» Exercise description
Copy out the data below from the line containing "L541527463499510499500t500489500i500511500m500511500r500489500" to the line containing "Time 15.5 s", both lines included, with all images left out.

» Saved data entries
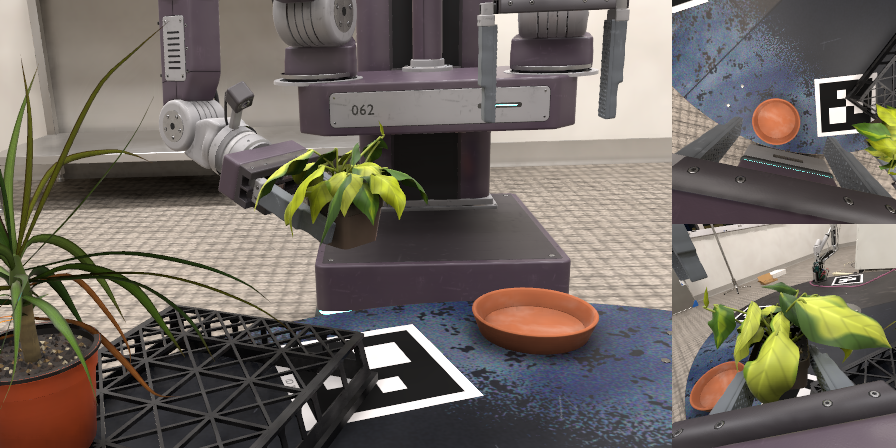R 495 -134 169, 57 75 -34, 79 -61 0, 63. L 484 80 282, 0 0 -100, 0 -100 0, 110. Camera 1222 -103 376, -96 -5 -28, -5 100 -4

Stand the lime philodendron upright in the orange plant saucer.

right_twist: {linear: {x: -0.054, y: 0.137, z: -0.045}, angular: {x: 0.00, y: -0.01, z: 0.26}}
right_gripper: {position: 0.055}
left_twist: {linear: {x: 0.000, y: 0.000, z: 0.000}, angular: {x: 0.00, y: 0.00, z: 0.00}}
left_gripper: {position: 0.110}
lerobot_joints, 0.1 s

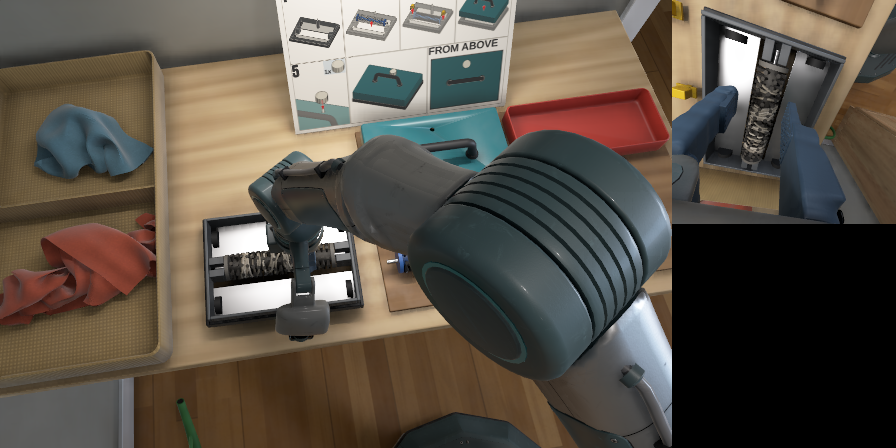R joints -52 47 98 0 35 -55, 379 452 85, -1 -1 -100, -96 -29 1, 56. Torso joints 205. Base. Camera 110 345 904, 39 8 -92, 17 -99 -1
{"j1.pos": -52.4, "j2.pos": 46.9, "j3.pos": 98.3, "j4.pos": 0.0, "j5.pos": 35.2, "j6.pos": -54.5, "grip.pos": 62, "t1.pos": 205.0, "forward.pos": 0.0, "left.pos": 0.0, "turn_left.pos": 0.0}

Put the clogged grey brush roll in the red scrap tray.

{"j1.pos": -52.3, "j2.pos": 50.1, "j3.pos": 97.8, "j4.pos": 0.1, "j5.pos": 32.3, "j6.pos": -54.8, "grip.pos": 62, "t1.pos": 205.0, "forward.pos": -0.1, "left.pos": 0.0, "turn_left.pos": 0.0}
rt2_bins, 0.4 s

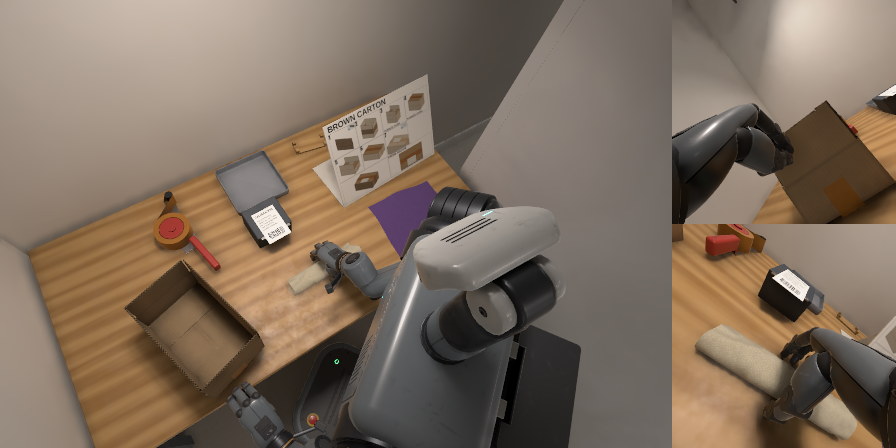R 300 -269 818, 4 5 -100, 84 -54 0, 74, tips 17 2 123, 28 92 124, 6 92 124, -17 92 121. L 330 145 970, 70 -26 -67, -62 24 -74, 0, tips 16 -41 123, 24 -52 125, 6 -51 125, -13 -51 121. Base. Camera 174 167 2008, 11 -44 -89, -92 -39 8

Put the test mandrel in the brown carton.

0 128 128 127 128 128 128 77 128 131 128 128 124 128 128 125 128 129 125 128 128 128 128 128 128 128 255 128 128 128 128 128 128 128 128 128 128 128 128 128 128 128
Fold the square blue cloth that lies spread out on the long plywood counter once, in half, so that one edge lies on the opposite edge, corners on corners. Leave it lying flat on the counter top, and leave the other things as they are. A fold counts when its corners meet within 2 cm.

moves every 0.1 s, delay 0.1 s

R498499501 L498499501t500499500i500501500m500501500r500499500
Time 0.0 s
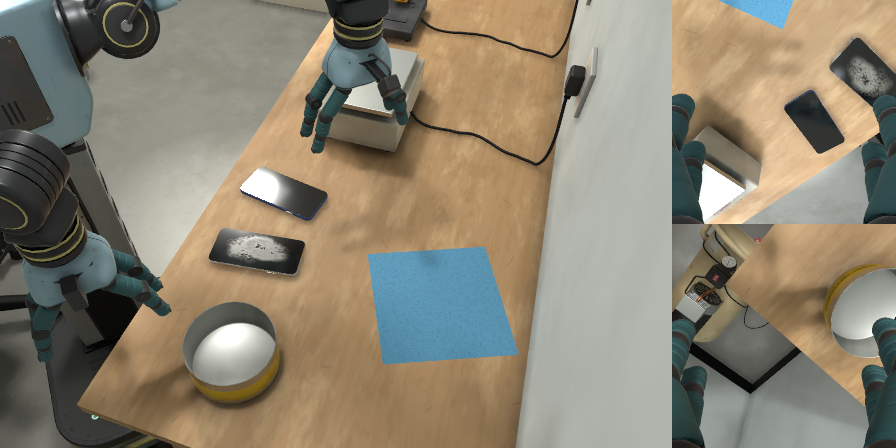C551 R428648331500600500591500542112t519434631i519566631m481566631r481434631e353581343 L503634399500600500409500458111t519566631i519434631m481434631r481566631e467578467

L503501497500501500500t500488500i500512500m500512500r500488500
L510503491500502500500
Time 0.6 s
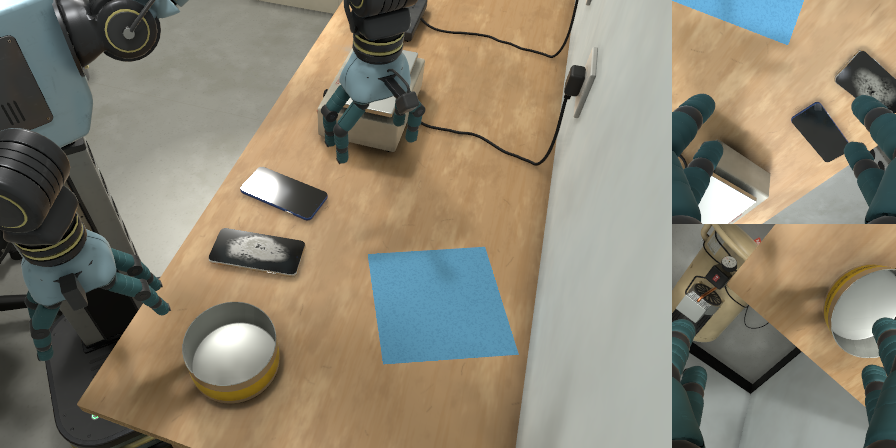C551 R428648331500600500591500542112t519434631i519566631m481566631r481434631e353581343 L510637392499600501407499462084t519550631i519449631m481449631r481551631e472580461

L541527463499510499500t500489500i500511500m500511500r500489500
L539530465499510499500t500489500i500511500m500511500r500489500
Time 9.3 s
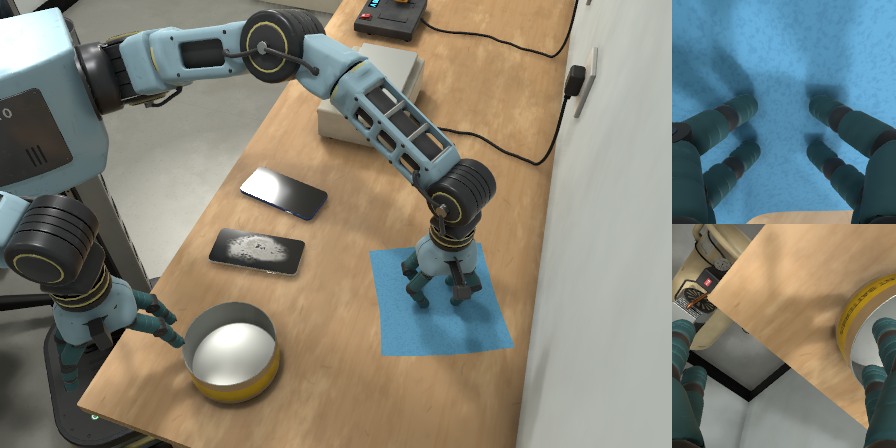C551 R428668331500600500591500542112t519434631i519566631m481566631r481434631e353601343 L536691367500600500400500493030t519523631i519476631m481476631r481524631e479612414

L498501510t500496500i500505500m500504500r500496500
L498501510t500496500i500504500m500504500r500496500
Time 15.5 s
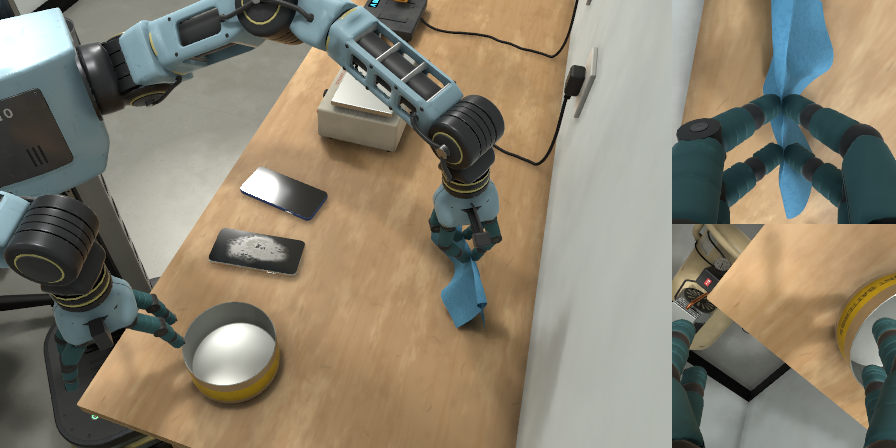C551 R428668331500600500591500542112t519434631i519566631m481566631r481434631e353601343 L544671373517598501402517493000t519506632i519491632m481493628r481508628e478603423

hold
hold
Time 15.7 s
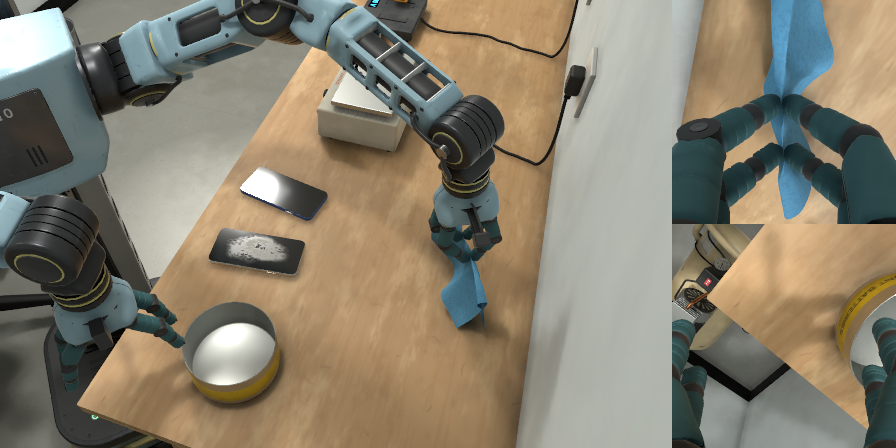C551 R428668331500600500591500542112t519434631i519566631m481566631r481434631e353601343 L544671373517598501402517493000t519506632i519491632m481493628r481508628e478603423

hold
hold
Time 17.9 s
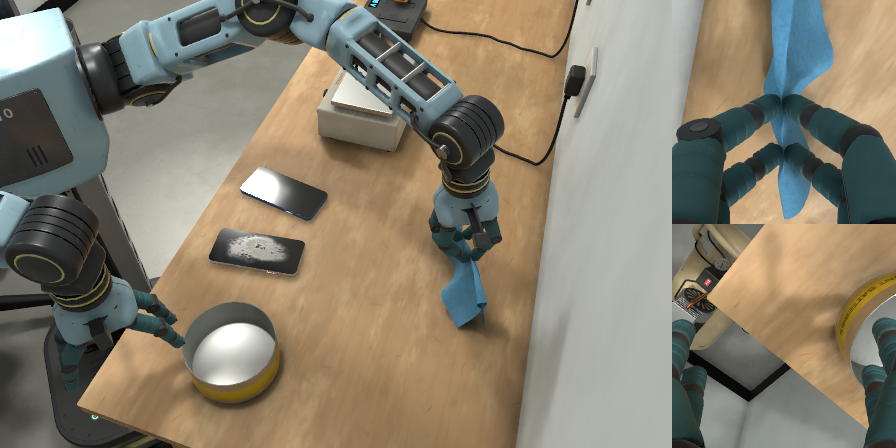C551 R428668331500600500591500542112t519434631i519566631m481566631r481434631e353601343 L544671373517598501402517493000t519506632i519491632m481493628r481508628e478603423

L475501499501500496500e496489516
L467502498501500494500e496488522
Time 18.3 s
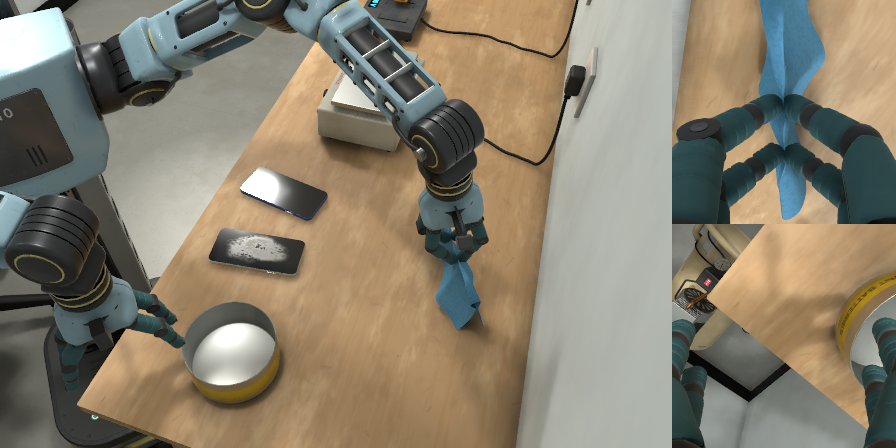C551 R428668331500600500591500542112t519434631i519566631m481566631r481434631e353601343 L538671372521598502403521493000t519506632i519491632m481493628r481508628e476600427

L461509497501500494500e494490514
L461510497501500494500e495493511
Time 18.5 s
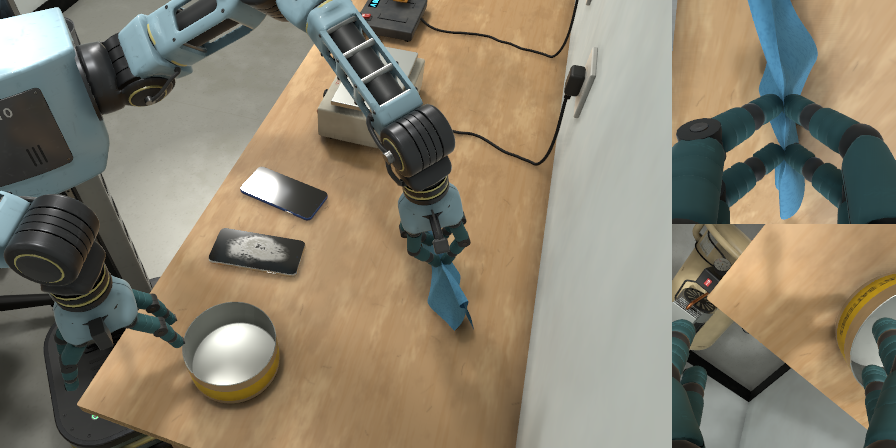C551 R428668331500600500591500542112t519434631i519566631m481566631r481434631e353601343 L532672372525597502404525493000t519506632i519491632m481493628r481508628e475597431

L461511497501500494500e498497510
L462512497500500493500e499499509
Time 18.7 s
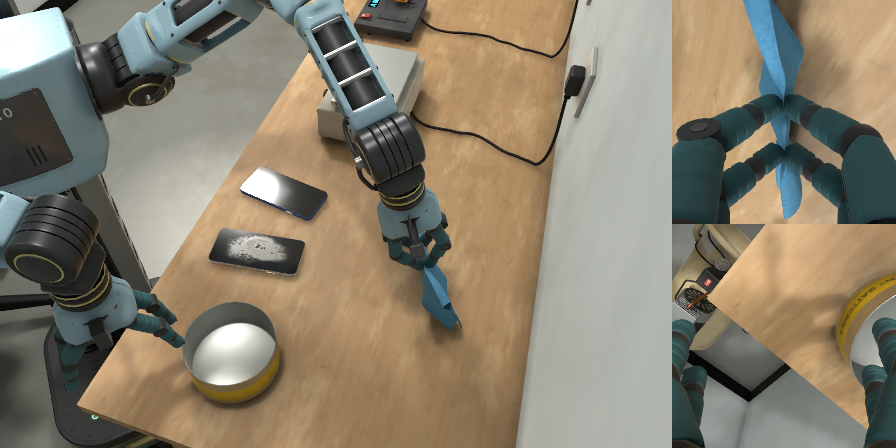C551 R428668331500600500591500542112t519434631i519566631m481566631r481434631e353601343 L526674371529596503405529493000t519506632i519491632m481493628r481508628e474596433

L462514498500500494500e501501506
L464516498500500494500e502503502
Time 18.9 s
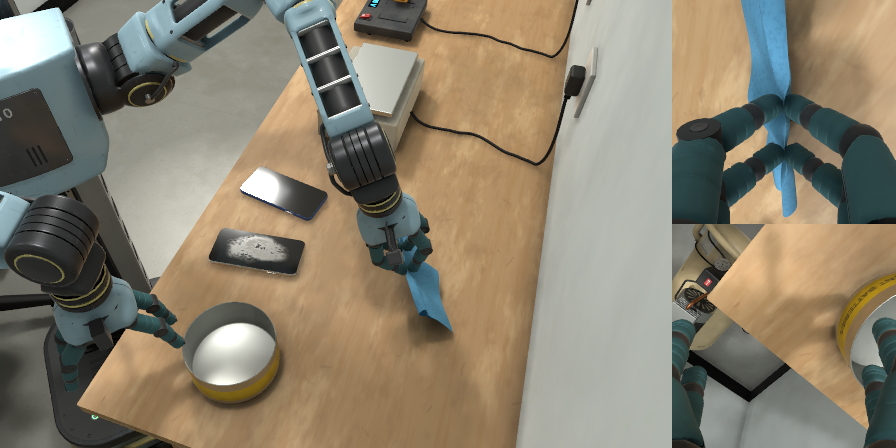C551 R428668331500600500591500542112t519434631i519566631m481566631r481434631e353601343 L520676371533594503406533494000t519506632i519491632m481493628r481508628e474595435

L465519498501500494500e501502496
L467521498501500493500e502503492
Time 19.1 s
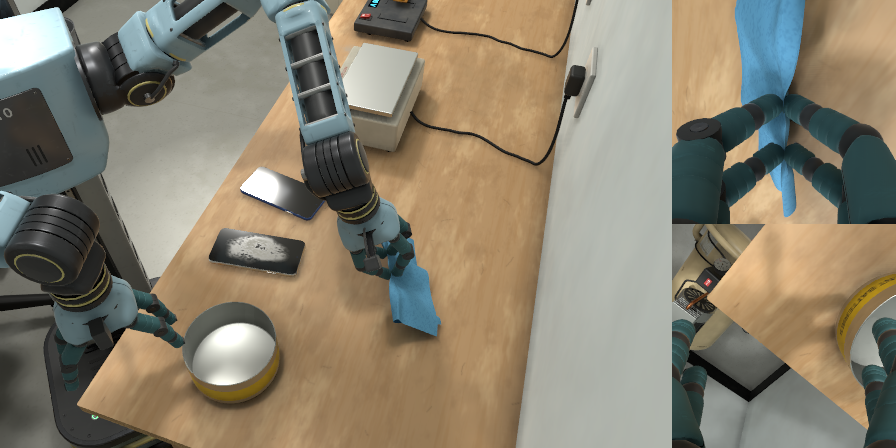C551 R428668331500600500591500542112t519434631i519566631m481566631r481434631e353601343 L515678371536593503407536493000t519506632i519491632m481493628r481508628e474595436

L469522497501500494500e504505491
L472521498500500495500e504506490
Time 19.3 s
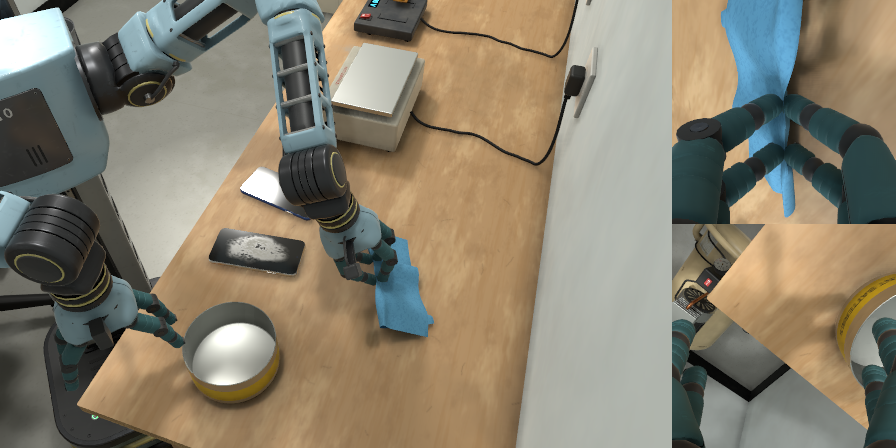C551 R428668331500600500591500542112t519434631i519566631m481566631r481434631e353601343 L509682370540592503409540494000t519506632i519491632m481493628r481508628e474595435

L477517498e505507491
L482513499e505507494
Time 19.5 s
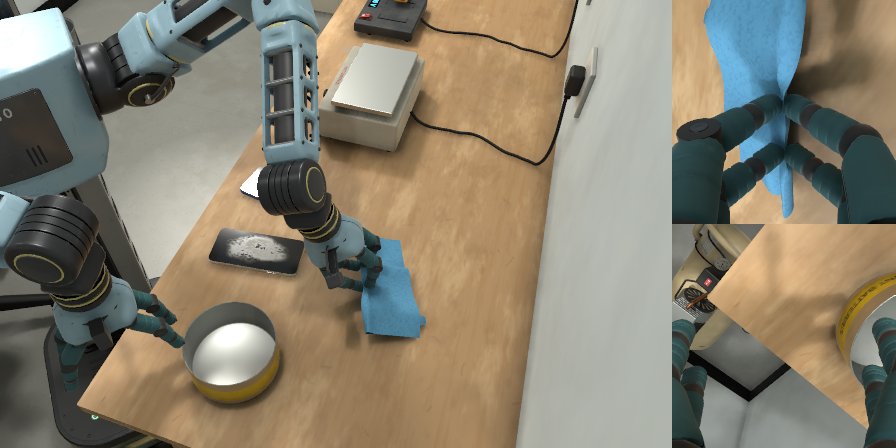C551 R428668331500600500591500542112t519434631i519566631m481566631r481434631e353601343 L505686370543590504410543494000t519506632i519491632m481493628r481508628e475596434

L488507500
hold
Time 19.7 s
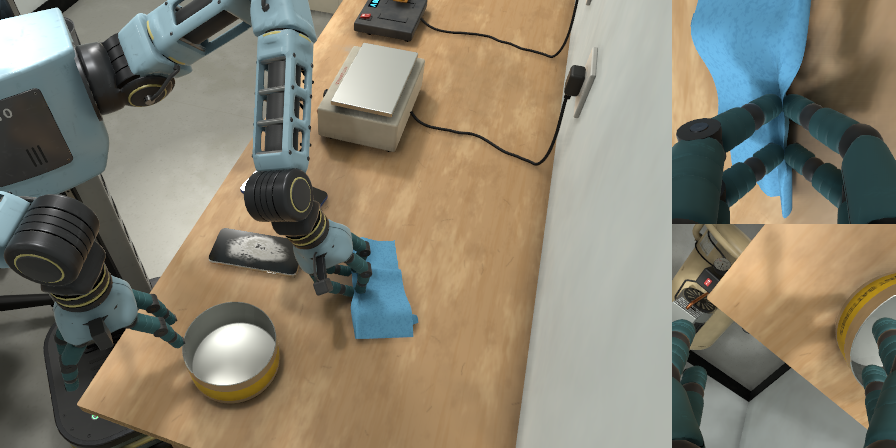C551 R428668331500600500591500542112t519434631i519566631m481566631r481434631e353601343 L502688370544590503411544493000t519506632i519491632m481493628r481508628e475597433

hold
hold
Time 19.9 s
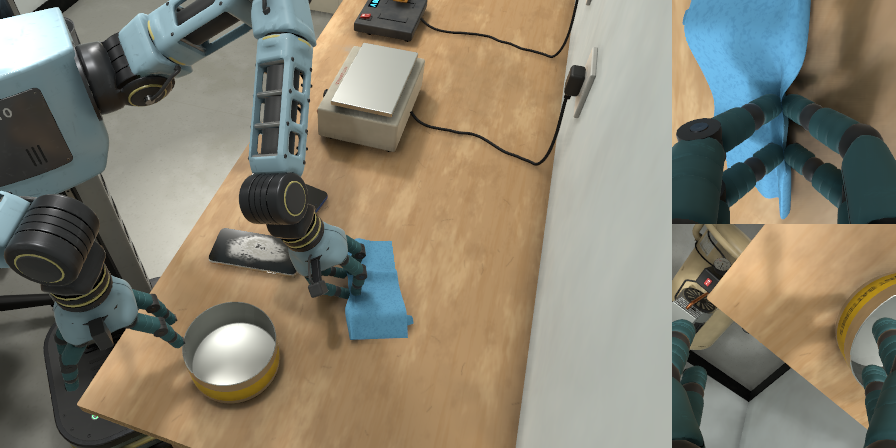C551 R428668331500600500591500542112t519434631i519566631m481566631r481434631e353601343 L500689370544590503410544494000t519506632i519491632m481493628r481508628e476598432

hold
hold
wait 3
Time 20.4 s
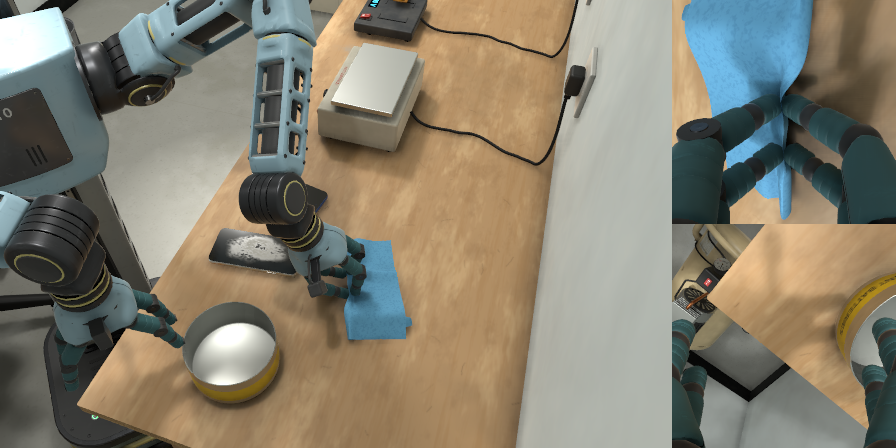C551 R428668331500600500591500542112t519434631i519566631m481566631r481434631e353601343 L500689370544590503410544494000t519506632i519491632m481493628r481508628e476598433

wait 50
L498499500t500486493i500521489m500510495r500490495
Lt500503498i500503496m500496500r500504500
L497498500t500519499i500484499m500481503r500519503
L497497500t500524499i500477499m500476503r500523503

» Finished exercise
L541527463499510499500t500489500i500511500m500511500r500489500
L539530465499510499500t500489500i500511500m500511500r500489500
Time 9.3 s
C551 R428668331500600500591500542112t519434631i519566631m481566631r481434631e353601343 L536691367500600500400500493030t519523631i519476631m481476631r481524631e479612414

L498501510t500496500i500505500m500504500r500496500
L498501510t500496500i500504500m500504500r500496500
Time 15.5 s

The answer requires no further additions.